For a two-stage test, the parameter far
should be specified as a vector of two FARs, one for level 1 test and one for the remaining nodes. In this example, we consider both FARs to be 5%.
> test.2 = bouth(anno.table = IBD$tax.table, pvalue.leaves = IBD$pvalue.otus,
na.symbol = "unknown", far = c(0.05, 0.05))

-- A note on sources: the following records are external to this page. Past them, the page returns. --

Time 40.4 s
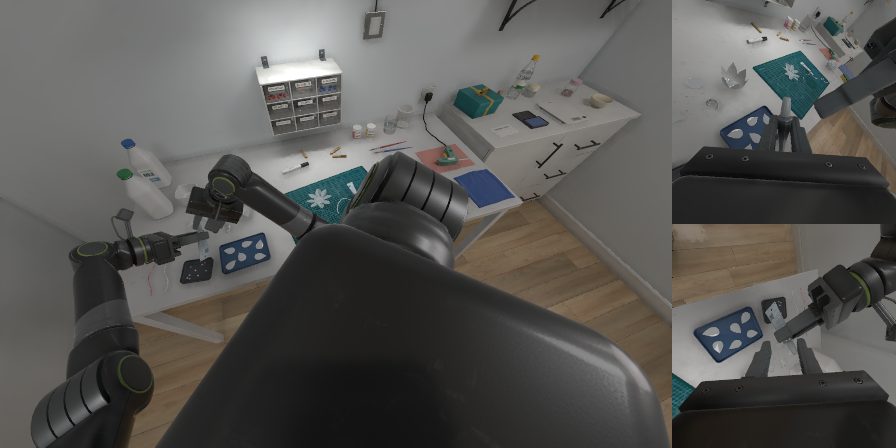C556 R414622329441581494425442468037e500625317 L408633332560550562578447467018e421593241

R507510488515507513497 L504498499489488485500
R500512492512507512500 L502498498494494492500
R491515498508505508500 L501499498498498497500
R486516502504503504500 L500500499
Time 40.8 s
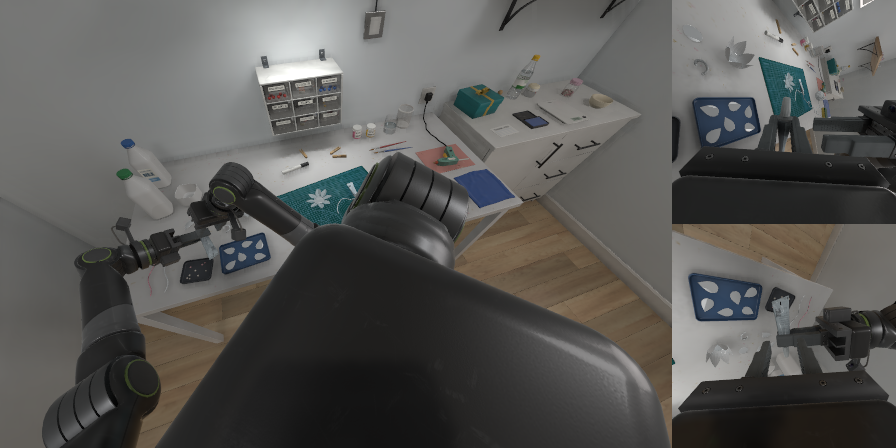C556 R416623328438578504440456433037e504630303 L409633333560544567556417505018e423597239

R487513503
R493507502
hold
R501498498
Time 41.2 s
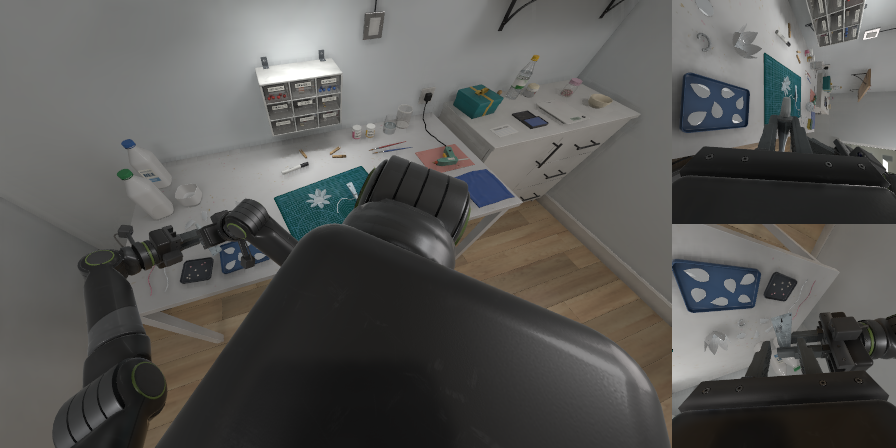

The two-stage bottom-up test detected 81 OTUs, 5 species, 5 genera, 5 families, 5 orders, 4 classes and 2 phyla to be associated with UC.
> test.2$results.by.level
level level.name q_l pvalue.cutoff all.nodes detected.nodes
1 1 otu 0.050000 0.001796 2360 81
2 2 species 0.011224 0.000409 56 5
3 3 genus 0.017551 0.000968 87 5
4 4 family 0.009796 0.001592 48 5
5 5 order 0.005714 0.002053 29 5
6 6 class 0.003469 0.003027 18 4
7 7 phylum 0.002041 0.005188 10 2
8 8 kingdom 0.000204 0.004672 1 0
4. References
- Li, Y., Satten, GA., Hu Y.-J. “A bottom-up approach to testing hypotheses that have a branching tree dependence structure, with false discovery rate control” XXX(2018)
- Halfvarson, J, et al. “Dynamics of the human gut microbiome in inflammatory bowel disease.” Nature microbiology 2.5 (2017): 17004.
- Asnicar, F, et al. “Compact graphical representation of phylogenetic data and metadata with GraPhlAn.” PeerJ 3 (2015): e1029.